Problem Sets



Steven Holland

Problem Set 5: Correlation and Regression

In your text, read pages 108–113, which cover covariance and correlation, and chapter 8, which covers regression.

Because this homework is involved, please format your commands as you did on the previous problem set.

1) Download and import the data set purdin.txt, naming the data frame purdin. This data is geochemical data from a series of limestone beds. View the first several lines so that you can verify that the import worked and so that you can see the structure of the data set.

2) Use names() to view the variable names in this data set. Next, use the appropriate command so that you do not need to use dollar sign notation.

3) You will use silicon and iron in this data set. First, plot Fe vs. Si, using filled black circles and rotating the y-axis labels to horizontal. There is no need for a main label, so do not include one.

4) Notice that both Si and Fe in this plot are clumped near low values and are spread more widely at higher values. On a bivariate plot like this, this produces a comet pattern, with the head of the comet near the origin. Such a pattern is often a hallmark of two log-normally distributed variables. You will make four Q-Q norm plots, but all should be on the same page for easy comparison. Make a new plot window, then use par() and mfrow to set up the window to display four plots arranged into two rows of two columns. Run qqnorm() on each data set, using the main titles of "raw Fe data" and "raw Si data". Do these plots suggest that the data are normally distributed? Explain and include your answer as a comment in your commands file (do this everywhere below where I ask a question).

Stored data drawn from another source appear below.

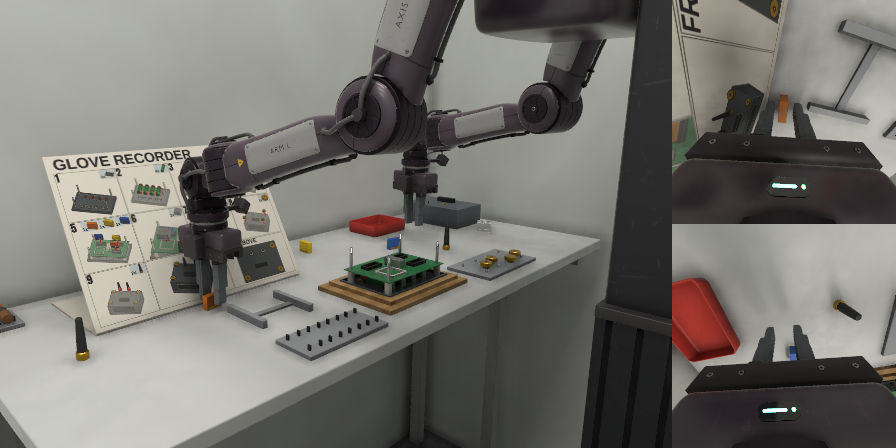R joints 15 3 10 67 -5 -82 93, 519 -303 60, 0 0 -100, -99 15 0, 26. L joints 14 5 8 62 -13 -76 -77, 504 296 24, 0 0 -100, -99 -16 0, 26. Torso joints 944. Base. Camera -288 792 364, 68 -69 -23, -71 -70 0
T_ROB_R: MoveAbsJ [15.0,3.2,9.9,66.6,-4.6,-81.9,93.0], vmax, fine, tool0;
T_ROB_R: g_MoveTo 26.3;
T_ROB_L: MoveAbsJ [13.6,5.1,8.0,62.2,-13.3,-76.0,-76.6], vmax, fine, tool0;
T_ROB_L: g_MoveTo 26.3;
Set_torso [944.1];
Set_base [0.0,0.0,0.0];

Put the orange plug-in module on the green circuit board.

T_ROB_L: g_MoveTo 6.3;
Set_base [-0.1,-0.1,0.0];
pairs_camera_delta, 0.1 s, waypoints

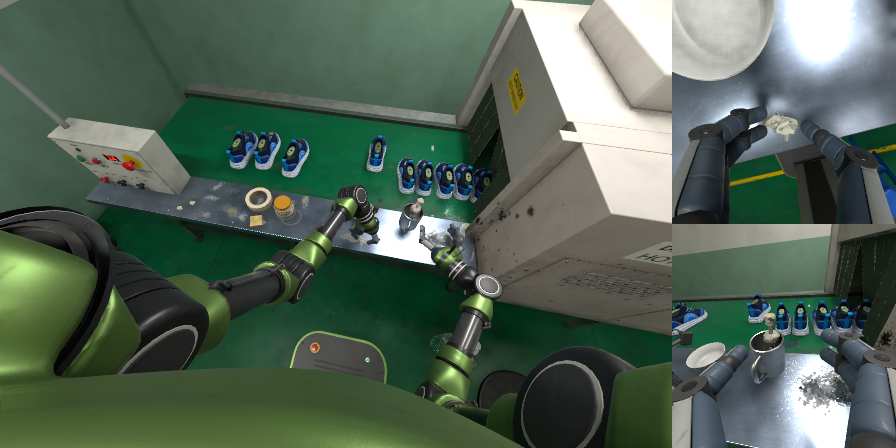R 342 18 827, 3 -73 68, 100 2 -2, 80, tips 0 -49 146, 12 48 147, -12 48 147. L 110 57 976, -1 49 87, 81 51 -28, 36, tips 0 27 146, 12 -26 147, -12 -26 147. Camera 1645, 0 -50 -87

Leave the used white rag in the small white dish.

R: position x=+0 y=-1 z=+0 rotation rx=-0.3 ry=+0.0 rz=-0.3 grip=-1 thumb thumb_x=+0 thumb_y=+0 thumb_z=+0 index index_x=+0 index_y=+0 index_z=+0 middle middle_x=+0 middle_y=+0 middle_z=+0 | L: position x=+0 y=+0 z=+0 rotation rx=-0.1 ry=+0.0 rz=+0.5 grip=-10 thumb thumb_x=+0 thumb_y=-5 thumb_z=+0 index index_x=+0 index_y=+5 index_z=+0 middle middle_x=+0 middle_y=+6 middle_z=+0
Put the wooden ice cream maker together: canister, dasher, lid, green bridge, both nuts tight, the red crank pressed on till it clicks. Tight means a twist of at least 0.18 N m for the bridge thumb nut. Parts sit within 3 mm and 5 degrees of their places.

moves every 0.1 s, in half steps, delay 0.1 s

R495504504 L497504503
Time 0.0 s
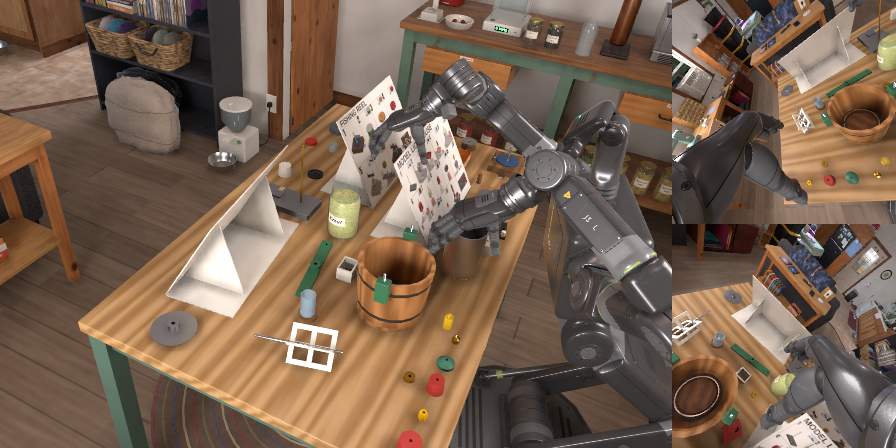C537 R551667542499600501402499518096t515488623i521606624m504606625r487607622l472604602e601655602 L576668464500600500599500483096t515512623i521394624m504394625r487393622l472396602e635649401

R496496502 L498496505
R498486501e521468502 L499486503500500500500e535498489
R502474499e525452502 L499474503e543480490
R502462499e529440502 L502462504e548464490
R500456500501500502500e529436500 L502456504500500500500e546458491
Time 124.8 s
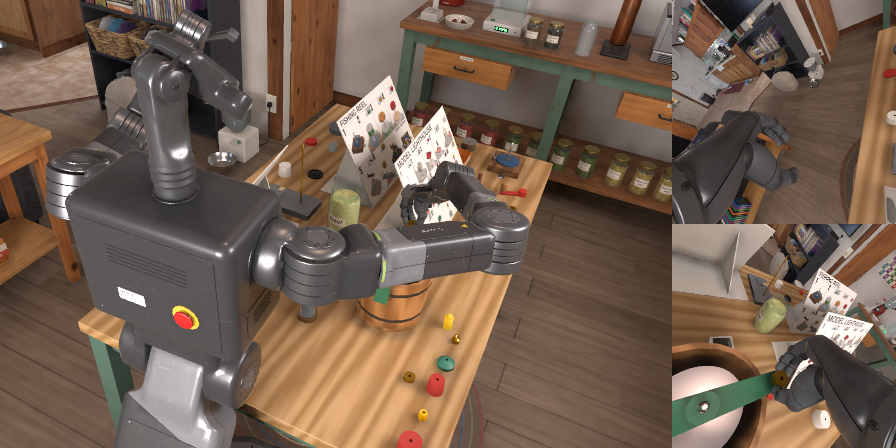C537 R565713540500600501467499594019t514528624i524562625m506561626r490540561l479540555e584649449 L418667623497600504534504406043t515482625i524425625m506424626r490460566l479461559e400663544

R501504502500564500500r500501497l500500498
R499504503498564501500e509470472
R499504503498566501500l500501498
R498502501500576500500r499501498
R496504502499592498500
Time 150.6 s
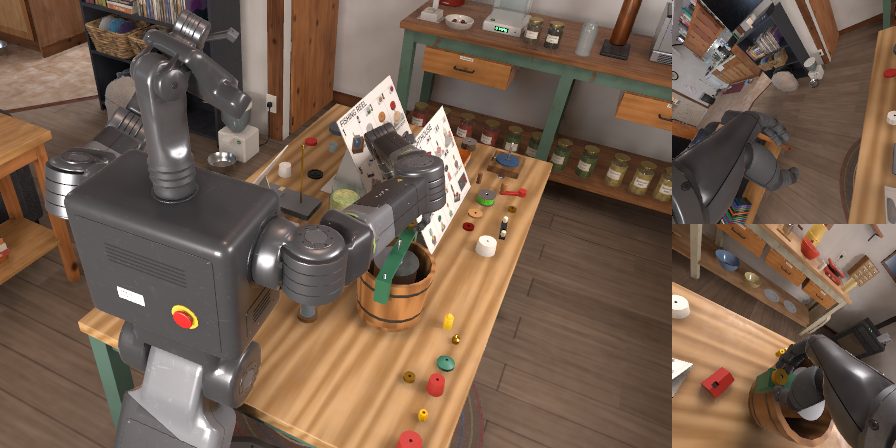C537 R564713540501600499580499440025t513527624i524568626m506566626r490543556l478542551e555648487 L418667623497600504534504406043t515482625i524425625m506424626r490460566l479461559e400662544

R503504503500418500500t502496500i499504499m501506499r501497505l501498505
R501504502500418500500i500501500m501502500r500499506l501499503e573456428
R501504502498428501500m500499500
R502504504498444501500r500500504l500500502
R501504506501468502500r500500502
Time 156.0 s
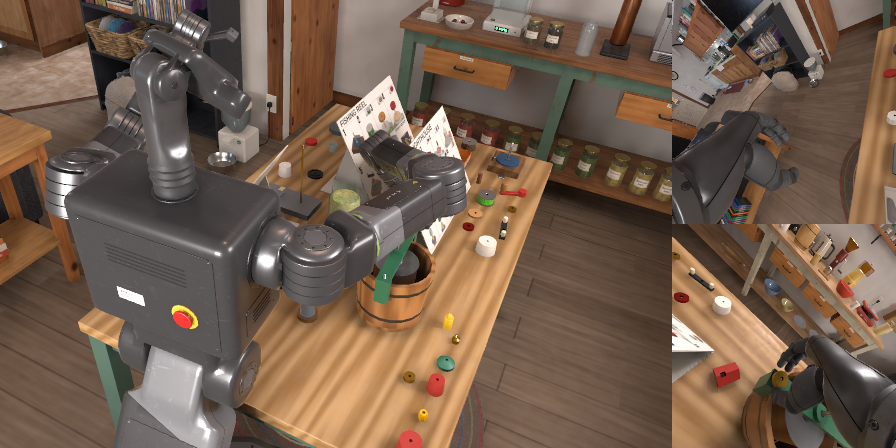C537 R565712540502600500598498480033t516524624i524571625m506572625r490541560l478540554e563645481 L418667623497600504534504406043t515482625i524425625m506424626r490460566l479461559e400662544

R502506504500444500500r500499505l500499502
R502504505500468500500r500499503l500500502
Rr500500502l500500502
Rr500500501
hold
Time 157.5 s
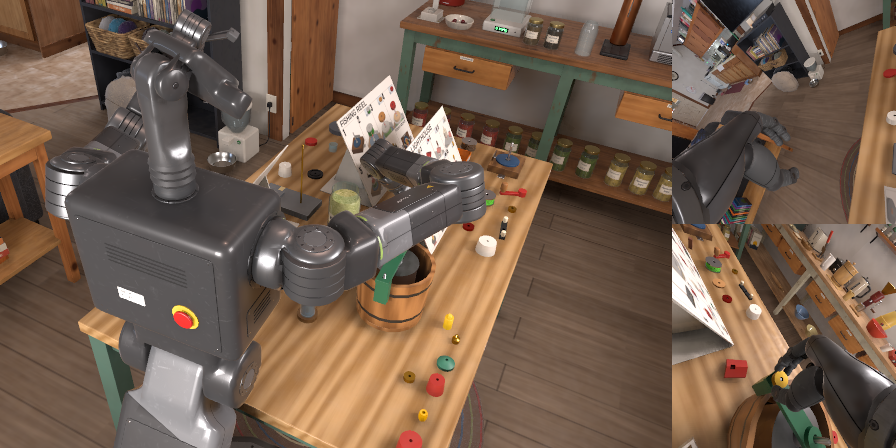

5) Apply a log transformation on the data, assigning them to logSi and logFe. R has a variety of log functions, such as log(), log2(), and log10(), which are in base e, base 2, and base 10, respectively. Just so we are all on the same page, use the base-10 logarithm, following the convention of geochemistry. In your own work, realize that you could use any of these for a log transformation; just be consistent, follow the conventions of your field, and record what you did.

6) Now run qqnorm() on logFe and logSi, setting the main titles to “log Fe data” and “log Si data”. In your matrix of Q-Q norm plots, the raw data plots and log data plots should be in separate rows, and Fe and Si should be in separate columns. Do these plots suggest that the original data are log-normally distributed? Explain.

7) Make a new plot window and in it, plot logFe vs. logSi. Use filled black circles and rotate the y-axis labels. Make the y-axis label “log Fe” and the x-axis label “log Si”. There is no need for a main label, so do not include one.

8) Test the significance of the correlation of the log-transformed variables, first with a Pearson correlation coefficient and then with a Spearman correlation coefficient. Interpret the results, being sure to consider what each correlation statistic measures (i.e., linear vs. monotonic), the sample size, and the relative powers of the two tests.

9) Perform a least-squares regression of logFe as a function of logSi, assigning the result to FeVsSiRegression. View the FeVsSiRegression object. As a comment, write the equation of the line as Y = b1 x + b0, replacing X and Y with their correct variable names, and replacing b1 and b0 with their correct values, to a reasonable number of significant figures. In other words, your equation should look something like
      numTrees = 8.25 numFrogs + 27.1

Because Fe and Si were measured from rocks that were collected, that is Si was not set to a value in an experiment with Fe measured as a result, you might be thinking that a model 2 regression would be more appropriate. If we simply wanted to describe the relationship, a model 2 regression would be appropriate. However, we want to predict Fe from Si, so that requires a model 1 regression, and that is what is used here.

10) Use summary() to view the statistical tests associated with your regression. Answer each of the following questions in a separate comment. Is the slope statistically significantly different from zero? Is the intercept statistically significantly different from zero? What percentage of the variation is explained by the regression? Is the regression statistically significant?

Good answers to these questions should show how you answered it by making specific reference to the relevant numerical values in the regression results. Good answers should also demonstrate that you understand the relevant statistical concepts, and that is best demonstrated by succinctness.

11) Now, go back and evaluate the assumptions of your regression to make sure that the results are interpretable. First, open a new plot window, then use par() and mfrow() to set the window up to have four plots arranged in 2x2 grid, as you did above. Next, use plot() on your regression object to evaluate whether the residuals change systematically with the fitted values. Answer the following questions as separate comments. Is there any systematic relationship of the residuals with the fitted values? Are the residuals normally distributed? Considering your answer to these two questions, are the assumptions of the least-squares regression met for these data? Explain.

12) Undo the command you used in #2 that allowed you to use dollar-sign notation.

E-mail your commands file to, following all the standard instructions. Do not email the data file, as I already have it. This problem set is due 18 October.